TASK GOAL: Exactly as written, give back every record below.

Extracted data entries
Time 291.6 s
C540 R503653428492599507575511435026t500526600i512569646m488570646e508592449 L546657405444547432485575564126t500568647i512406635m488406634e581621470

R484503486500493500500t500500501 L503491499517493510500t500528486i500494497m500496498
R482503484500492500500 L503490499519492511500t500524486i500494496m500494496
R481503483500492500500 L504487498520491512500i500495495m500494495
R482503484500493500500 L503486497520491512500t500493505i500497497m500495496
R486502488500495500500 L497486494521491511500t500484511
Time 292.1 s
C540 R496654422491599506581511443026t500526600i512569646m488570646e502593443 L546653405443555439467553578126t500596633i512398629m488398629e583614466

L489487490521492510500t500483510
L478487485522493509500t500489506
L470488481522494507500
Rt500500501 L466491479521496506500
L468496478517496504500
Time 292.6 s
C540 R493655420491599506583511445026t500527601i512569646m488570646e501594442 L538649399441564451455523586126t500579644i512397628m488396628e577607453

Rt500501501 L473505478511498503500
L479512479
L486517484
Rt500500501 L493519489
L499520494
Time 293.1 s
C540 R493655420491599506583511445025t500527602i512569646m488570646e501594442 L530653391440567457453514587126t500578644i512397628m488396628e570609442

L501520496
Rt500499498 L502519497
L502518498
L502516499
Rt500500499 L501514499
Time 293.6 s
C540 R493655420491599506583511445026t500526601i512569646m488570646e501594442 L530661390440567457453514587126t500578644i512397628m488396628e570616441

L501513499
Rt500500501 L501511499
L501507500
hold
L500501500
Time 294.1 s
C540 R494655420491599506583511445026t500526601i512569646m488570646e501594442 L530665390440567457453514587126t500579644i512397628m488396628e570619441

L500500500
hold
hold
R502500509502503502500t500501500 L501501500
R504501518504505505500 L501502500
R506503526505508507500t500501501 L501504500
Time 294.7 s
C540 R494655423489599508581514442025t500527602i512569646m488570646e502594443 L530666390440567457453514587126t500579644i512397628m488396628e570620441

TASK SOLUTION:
Time 291.6 s
C540 R503653428492599507575511435026t500526600i512569646m488570646e508592449 L546657405444547432485575564126t500568647i512406635m488406634e581621470

R484503486500493500500t500500501 L503491499517493510500t500528486i500494497m500496498
R482503484500492500500 L503490499519492511500t500524486i500494496m500494496
R481503483500492500500 L504487498520491512500i500495495m500494495
R482503484500493500500 L503486497520491512500t500493505i500497497m500495496
R486502488500495500500 L497486494521491511500t500484511
Time 292.1 s
C540 R496654422491599506581511443026t500526600i512569646m488570646e502593443 L546653405443555439467553578126t500596633i512398629m488398629e583614466

L489487490521492510500t500483510
L478487485522493509500t500489506
L470488481522494507500
Rt500500501 L466491479521496506500
L468496478517496504500
Time 292.6 s
C540 R493655420491599506583511445026t500527601i512569646m488570646e501594442 L538649399441564451455523586126t500579644i512397628m488396628e577607453

Rt500501501 L473505478511498503500
L479512479
L486517484
Rt500500501 L493519489
L499520494
Time 293.1 s
C540 R493655420491599506583511445025t500527602i512569646m488570646e501594442 L530653391440567457453514587126t500578644i512397628m488396628e570609442

L501520496
Rt500499498 L502519497
L502518498
L502516499
Rt500500499 L501514499
Time 293.6 s
C540 R493655420491599506583511445026t500526601i512569646m488570646e501594442 L530661390440567457453514587126t500578644i512397628m488396628e570616441

L501513499
Rt500500501 L501511499
L501507500
hold
L500501500
Time 294.1 s
C540 R494655420491599506583511445026t500526601i512569646m488570646e501594442 L530665390440567457453514587126t500579644i512397628m488396628e570619441

L500500500
hold
hold
R502500509502503502500t500501500 L501501500
R504501518504505505500 L501502500
R506503526505508507500t500501501 L501504500
Time 294.7 s
C540 R494655423489599508581514442025t500527602i512569646m488570646e502594443 L530666390440567457453514587126t500579644i512397628m488396628e570620441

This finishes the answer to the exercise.